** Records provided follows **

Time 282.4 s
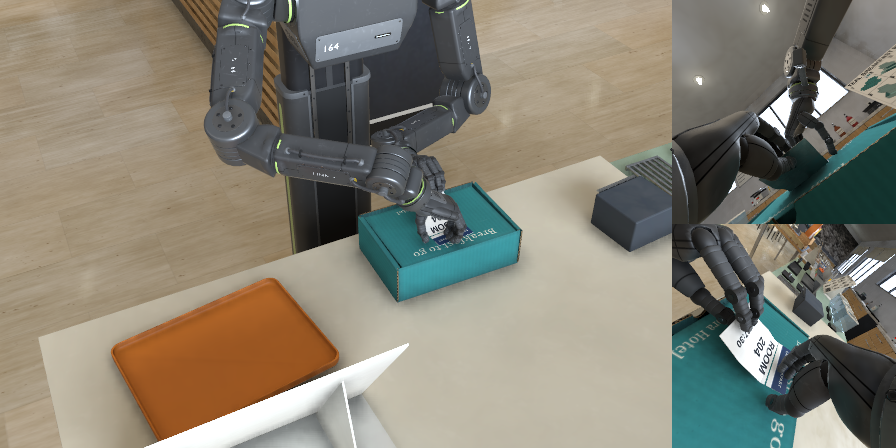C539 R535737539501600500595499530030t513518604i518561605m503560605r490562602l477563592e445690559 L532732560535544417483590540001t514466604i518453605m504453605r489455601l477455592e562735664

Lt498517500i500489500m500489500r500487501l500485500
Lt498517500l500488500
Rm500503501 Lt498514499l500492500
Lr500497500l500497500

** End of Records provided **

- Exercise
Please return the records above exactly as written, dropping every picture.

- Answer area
Time 282.4 s
C539 R535737539501600500595499530030t513518604i518561605m503560605r490562602l477563592e445690559 L532732560535544417483590540001t514466604i518453605m504453605r489455601l477455592e562735664

Lt498517500i500489500m500489500r500487501l500485500
Lt498517500l500488500
Rm500503501 Lt498514499l500492500
Lr500497500l500497500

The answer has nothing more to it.